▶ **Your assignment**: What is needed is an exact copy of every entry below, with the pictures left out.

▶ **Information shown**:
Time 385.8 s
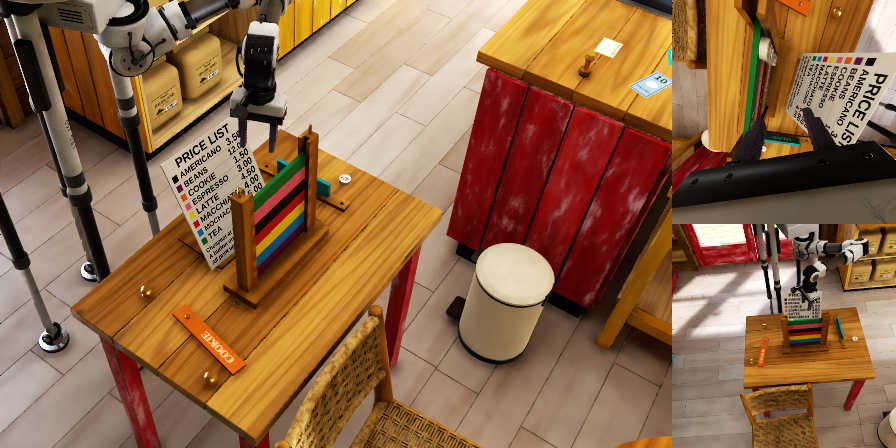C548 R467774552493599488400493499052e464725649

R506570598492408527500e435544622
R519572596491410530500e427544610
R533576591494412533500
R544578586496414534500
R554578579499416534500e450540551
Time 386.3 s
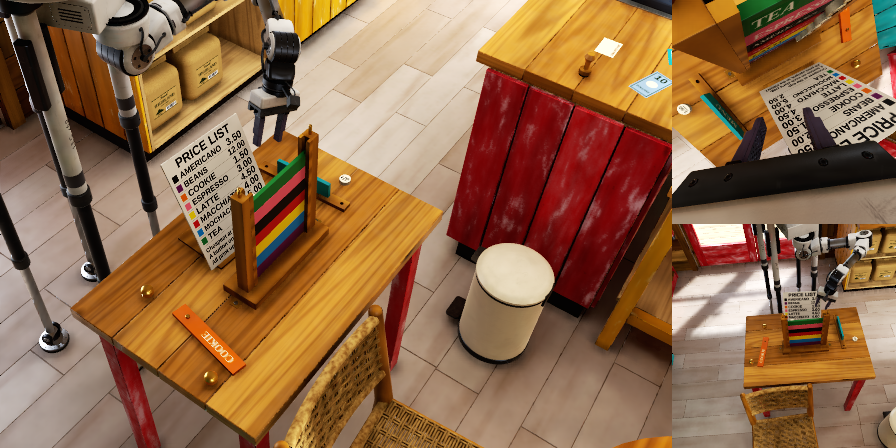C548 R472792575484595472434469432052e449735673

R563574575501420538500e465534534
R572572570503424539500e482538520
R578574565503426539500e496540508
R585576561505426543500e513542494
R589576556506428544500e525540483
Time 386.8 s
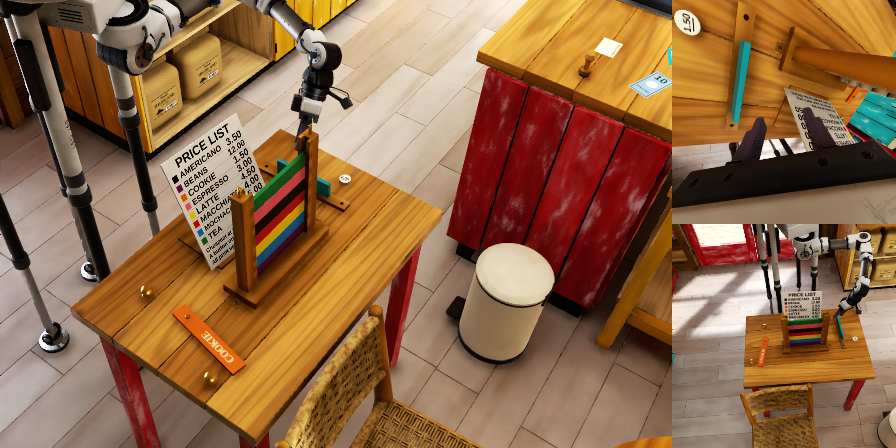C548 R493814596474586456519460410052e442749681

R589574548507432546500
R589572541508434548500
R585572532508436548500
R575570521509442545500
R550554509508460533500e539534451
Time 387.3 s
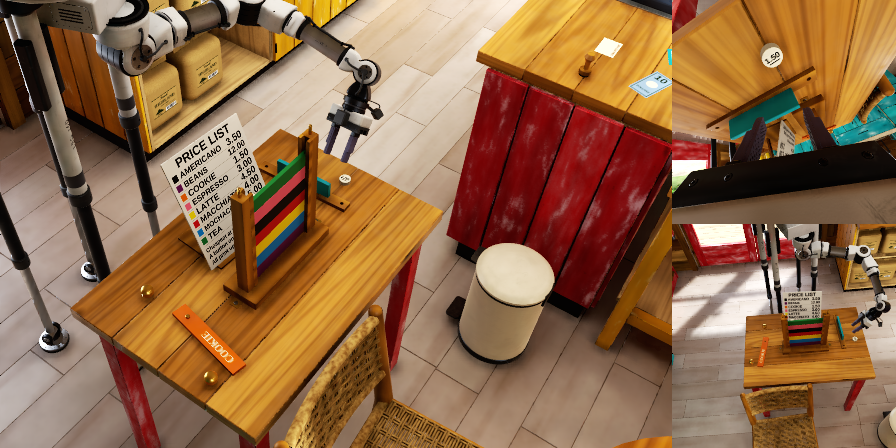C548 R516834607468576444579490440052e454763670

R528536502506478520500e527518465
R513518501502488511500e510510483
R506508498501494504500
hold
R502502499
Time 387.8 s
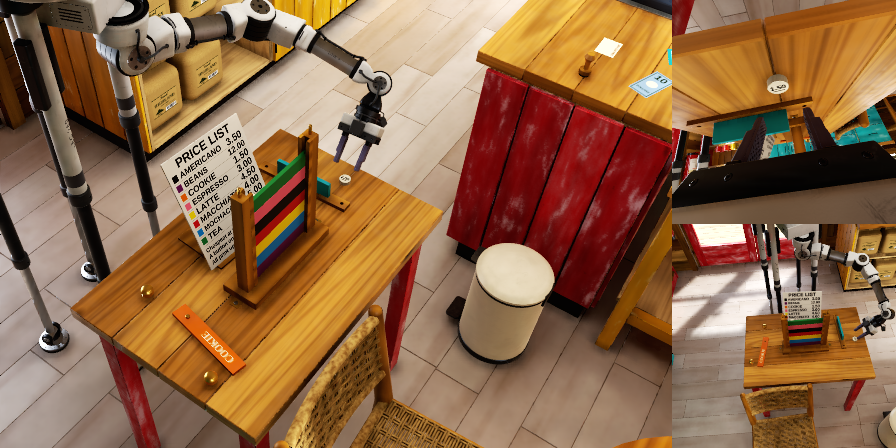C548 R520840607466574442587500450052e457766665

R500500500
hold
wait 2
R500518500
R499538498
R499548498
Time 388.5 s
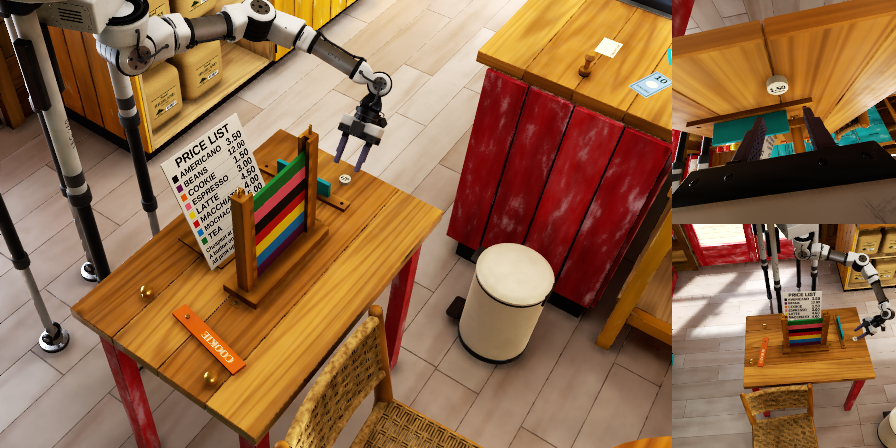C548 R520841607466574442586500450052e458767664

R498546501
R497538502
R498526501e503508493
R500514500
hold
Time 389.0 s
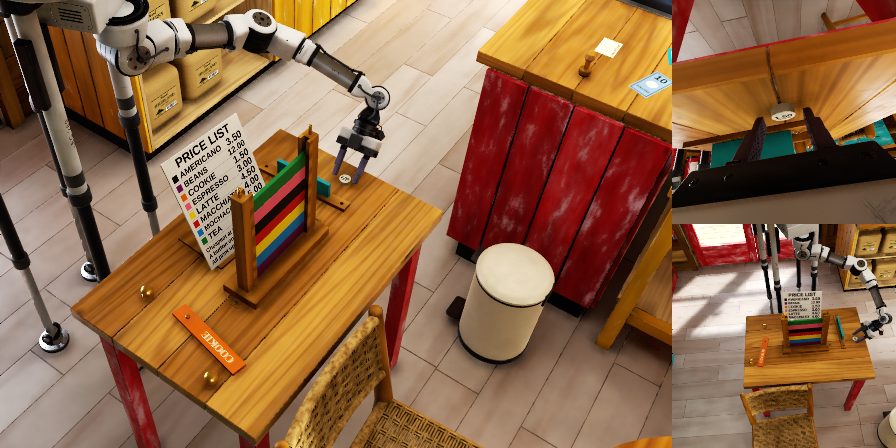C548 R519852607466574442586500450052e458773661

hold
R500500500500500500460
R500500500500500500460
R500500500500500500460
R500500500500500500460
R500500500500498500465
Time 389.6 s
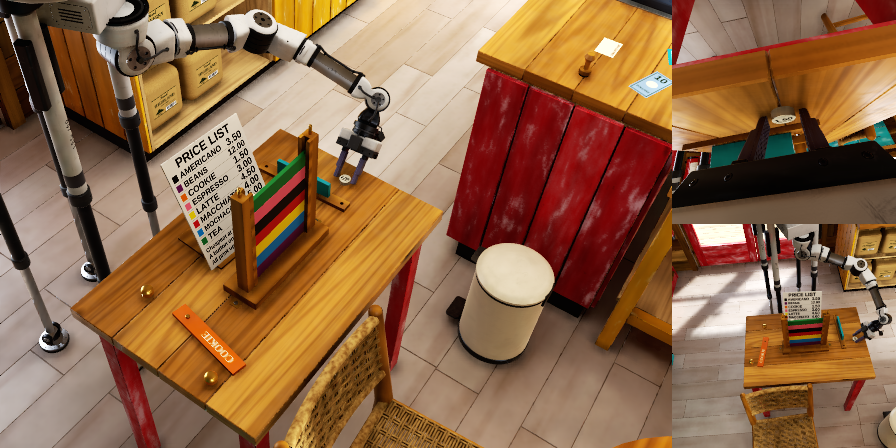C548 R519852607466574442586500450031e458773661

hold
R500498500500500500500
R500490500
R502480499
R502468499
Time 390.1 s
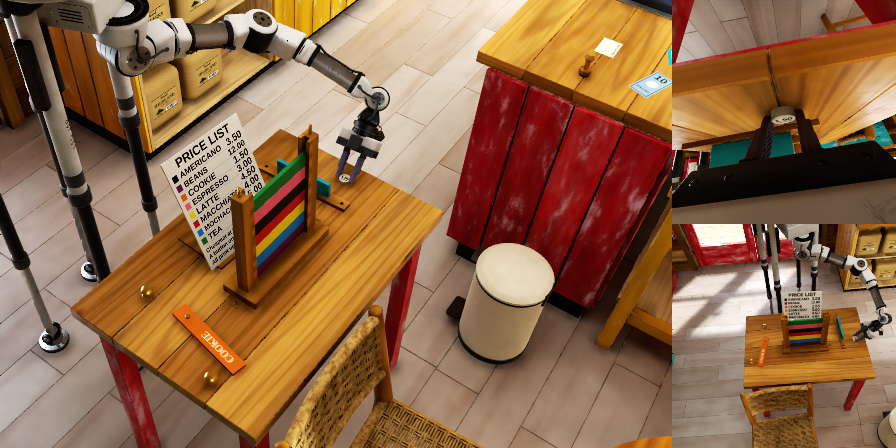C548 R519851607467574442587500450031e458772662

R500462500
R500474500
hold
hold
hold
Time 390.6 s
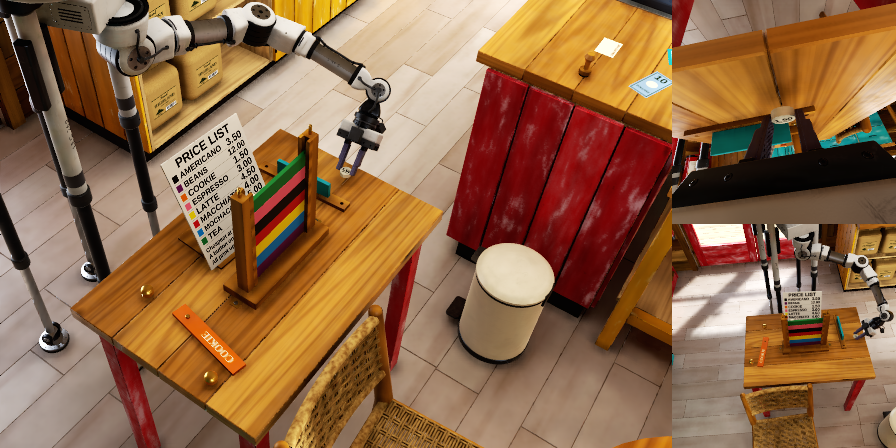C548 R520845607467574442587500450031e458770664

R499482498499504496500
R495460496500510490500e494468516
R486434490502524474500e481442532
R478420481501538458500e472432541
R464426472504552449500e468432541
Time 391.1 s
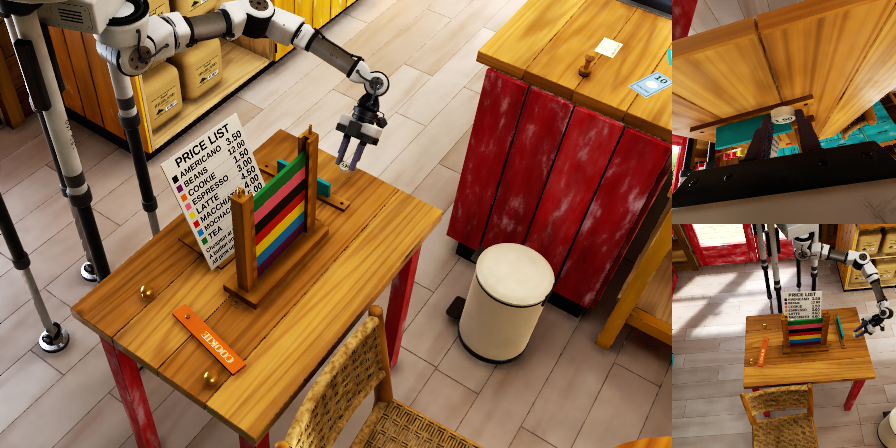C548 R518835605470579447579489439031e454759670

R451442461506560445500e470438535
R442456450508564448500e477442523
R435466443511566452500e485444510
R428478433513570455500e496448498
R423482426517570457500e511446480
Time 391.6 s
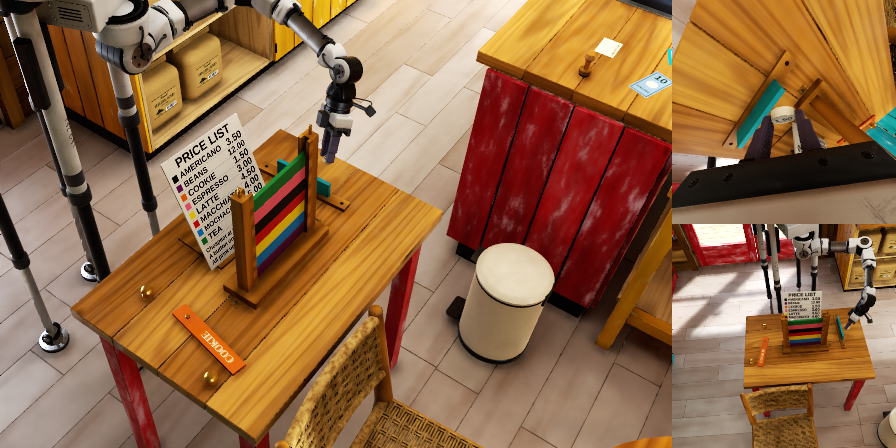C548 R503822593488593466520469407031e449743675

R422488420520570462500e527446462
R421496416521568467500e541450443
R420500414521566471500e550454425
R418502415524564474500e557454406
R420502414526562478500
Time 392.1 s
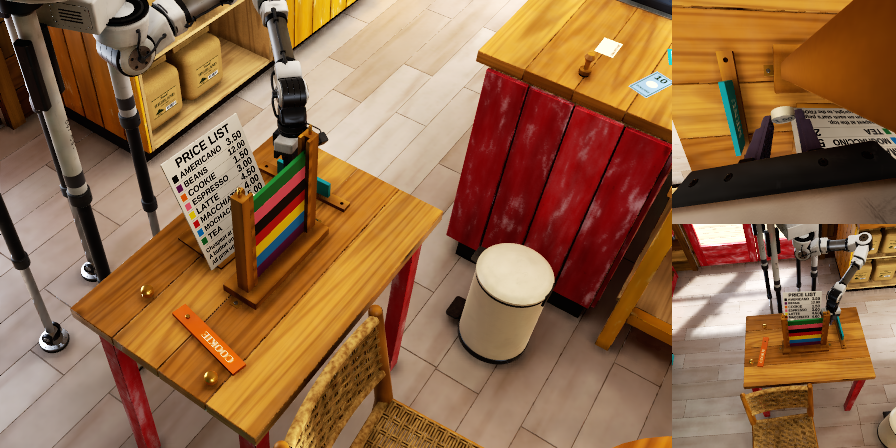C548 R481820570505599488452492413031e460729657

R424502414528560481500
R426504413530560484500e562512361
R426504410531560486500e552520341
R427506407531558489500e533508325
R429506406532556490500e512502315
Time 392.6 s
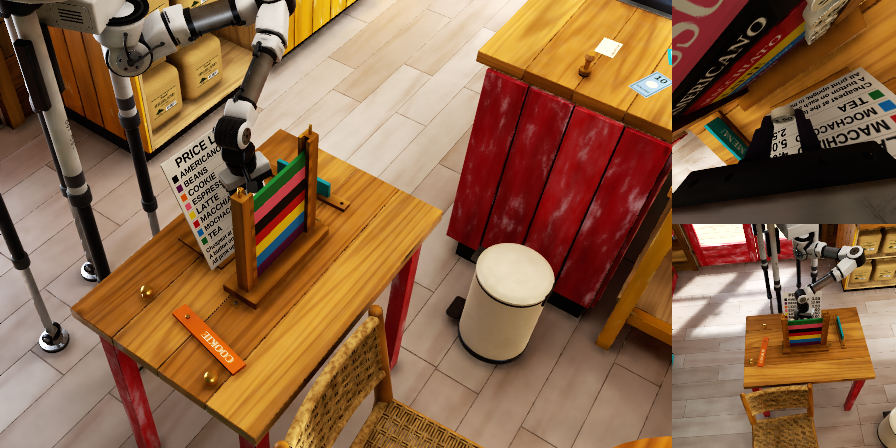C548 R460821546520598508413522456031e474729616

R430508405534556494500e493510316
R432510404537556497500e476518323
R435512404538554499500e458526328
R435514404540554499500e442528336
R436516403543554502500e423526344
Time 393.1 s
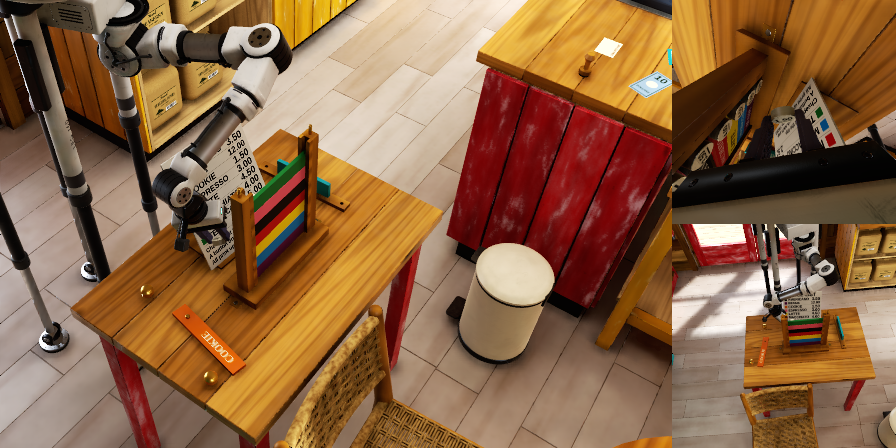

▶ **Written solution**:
Time 385.8 s
C548 R467774552493599488400493499052e464725649

R506570598492408527500e435544622
R519572596491410530500e427544610
R533576591494412533500
R544578586496414534500
R554578579499416534500e450540551
Time 386.3 s
C548 R472792575484595472434469432052e449735673

R563574575501420538500e465534534
R572572570503424539500e482538520
R578574565503426539500e496540508
R585576561505426543500e513542494
R589576556506428544500e525540483
Time 386.8 s
C548 R493814596474586456519460410052e442749681

R589574548507432546500
R589572541508434548500
R585572532508436548500
R575570521509442545500
R550554509508460533500e539534451
Time 387.3 s
C548 R516834607468576444579490440052e454763670

R528536502506478520500e527518465
R513518501502488511500e510510483
R506508498501494504500
hold
R502502499
Time 387.8 s
C548 R520840607466574442587500450052e457766665

R500500500
hold
wait 2
R500518500
R499538498
R499548498
Time 388.5 s
C548 R520841607466574442586500450052e458767664

R498546501
R497538502
R498526501e503508493
R500514500
hold
Time 389.0 s
C548 R519852607466574442586500450052e458773661

hold
R500500500500500500460
R500500500500500500460
R500500500500500500460
R500500500500500500460
R500500500500498500465
Time 389.6 s
C548 R519852607466574442586500450031e458773661

hold
R500498500500500500500
R500490500
R502480499
R502468499
Time 390.1 s
C548 R519851607467574442587500450031e458772662

R500462500
R500474500
hold
hold
hold
Time 390.6 s
C548 R520845607467574442587500450031e458770664

R499482498499504496500
R495460496500510490500e494468516
R486434490502524474500e481442532
R478420481501538458500e472432541
R464426472504552449500e468432541
Time 391.1 s
C548 R518835605470579447579489439031e454759670

R451442461506560445500e470438535
R442456450508564448500e477442523
R435466443511566452500e485444510
R428478433513570455500e496448498
R423482426517570457500e511446480
Time 391.6 s
C548 R503822593488593466520469407031e449743675

R422488420520570462500e527446462
R421496416521568467500e541450443
R420500414521566471500e550454425
R418502415524564474500e557454406
R420502414526562478500
Time 392.1 s
C548 R481820570505599488452492413031e460729657

R424502414528560481500
R426504413530560484500e562512361
R426504410531560486500e552520341
R427506407531558489500e533508325
R429506406532556490500e512502315
Time 392.6 s
C548 R460821546520598508413522456031e474729616

R430508405534556494500e493510316
R432510404537556497500e476518323
R435512404538554499500e458526328
R435514404540554499500e442528336
R436516403543554502500e423526344
Time 393.1 s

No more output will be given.